How will a past bankruptcy or foreclosure affect my ability to obtain a new mortgage?

If you have had a bankruptcy or foreclosure in the past, it may affect your ability to get a new mortgage. Unless the bankruptcy or foreclosure was caused by situations beyond your control, we will generally require two to four years have passed since the bankruptcy or foreclosure. Equally important is your ability to re-establish an acceptable credit history with new loans or credit cards.

I have student loans which are not yet in repayment. Should I show them as installment debts?

Any student loan which will go into repayment within the next six months should be included in the application. If you are not sure exactly what the monthly payment will be at this time, enter an estimated amount.

If other student loans are reflected on your final credit report, which will not go into repayment in the next six months, we may need to ask you for verification that repayment will not be required during this time period.

I have co-signed a loan for another person. Should I include that debt here?

Generally, a co-signed debt is considered when determining your qualifications for a mortgage. If the co-signed debt does not affect your ability to obtain a new mortgage we will leave it at that. However, if it does make a difference, we can ignore the monthly payment of the co-signed debt if you can provide verification the other person responsible for the debt has made the required payments, by obtaining copies of their cancelled checks for the last six months.

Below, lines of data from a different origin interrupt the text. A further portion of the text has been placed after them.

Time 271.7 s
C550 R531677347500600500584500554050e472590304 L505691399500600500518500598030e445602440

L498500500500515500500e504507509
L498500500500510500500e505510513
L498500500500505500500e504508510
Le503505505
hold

I am relocating because I have accepted a new job that I have not yet started. How should I complete the application?

Congratulations on your new job! If you will be working for the same employer, complete the application as such but enter the income you anticipate receiving at your new location.

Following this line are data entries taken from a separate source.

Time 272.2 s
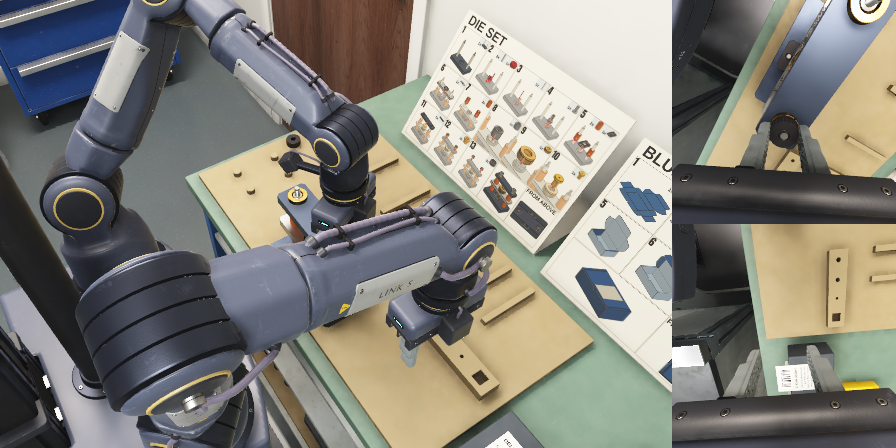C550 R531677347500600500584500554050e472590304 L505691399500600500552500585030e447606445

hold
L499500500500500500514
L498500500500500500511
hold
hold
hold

If your employment is with a new employer, complete the application as if this were your current employer and indicate you have been there for one month. The information about the employment you will be leaving should be entered as a previous employer. We will sort out the details after you submit your loan for approval.

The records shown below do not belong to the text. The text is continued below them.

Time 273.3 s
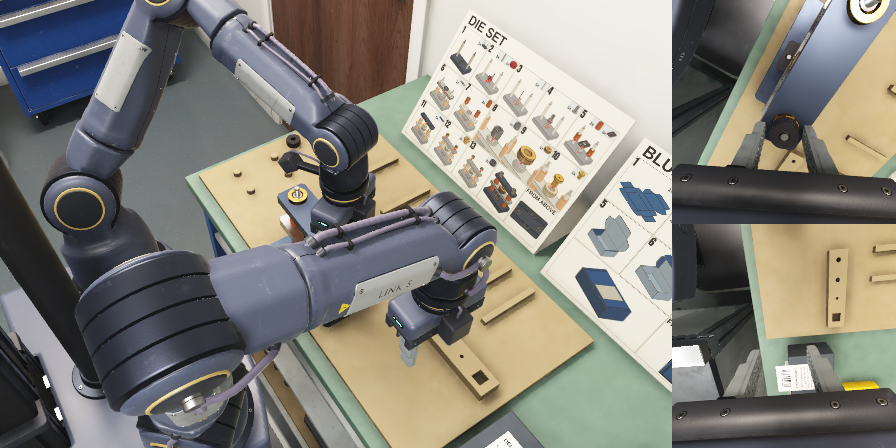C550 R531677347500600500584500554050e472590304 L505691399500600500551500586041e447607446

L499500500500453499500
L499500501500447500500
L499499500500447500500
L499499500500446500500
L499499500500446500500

I am selling my current home to purchase this home. What type of documentation will be required?

If you are selling your current home to purchase your new home, we will ask you to provide a copy of the settlement or closing statement you will receive at the closing to verify your current mortgage has been paid in full and that you will have sufficient funds for our closing. Often the closing of your current home is scheduled for the same day as the closing of your new home. If that's the case, we will ask you to bring your settlement statement with you to your new mortgage closing.

I am receiving a gift from someone else. Is this an acceptable source of my down payment?

Gifts are an acceptable source of down payment, if the gift giver is related to you or your co-borrower. We will ask you for the name, address, and phone number of the gift giver, as well as the donor's relationship to you.

If your loan request is for more than 80% of the purchase price, we will need to verify you have at least 5% of the property's value in your own assets.

Prior to closing, we will verify the gift funds have been transferred to you by obtaining a copy of your bank receipt or deposit slip to verify you have deposited the gift funds into your account.

If my property's appraised value is more than the purchase price can I use the difference towards my down payment?

If you are purchasing a home, we will use the lower of the appraised value or the sales price to determine your down payment requirement.

It is still a great benefit for your financial situation if you are able to purchase a home for less than the appraised value; however our investors do not allow us to use this "instant equity" when making our loan decision.

I have had a few employers in the last few years. Will that affect my ability to get a new mortgage?

Having changed employers frequently is typically not a hindrance to obtaining a new mortgage loan. This is particularly true if you made employment changes without having periods of time in between without employment. We will also look at your income advancements as you have changed employment.

If you are paid on a commission basis, a recent job change may be an issue since we will have a difficult time predicting your earnings without a history with your new employer.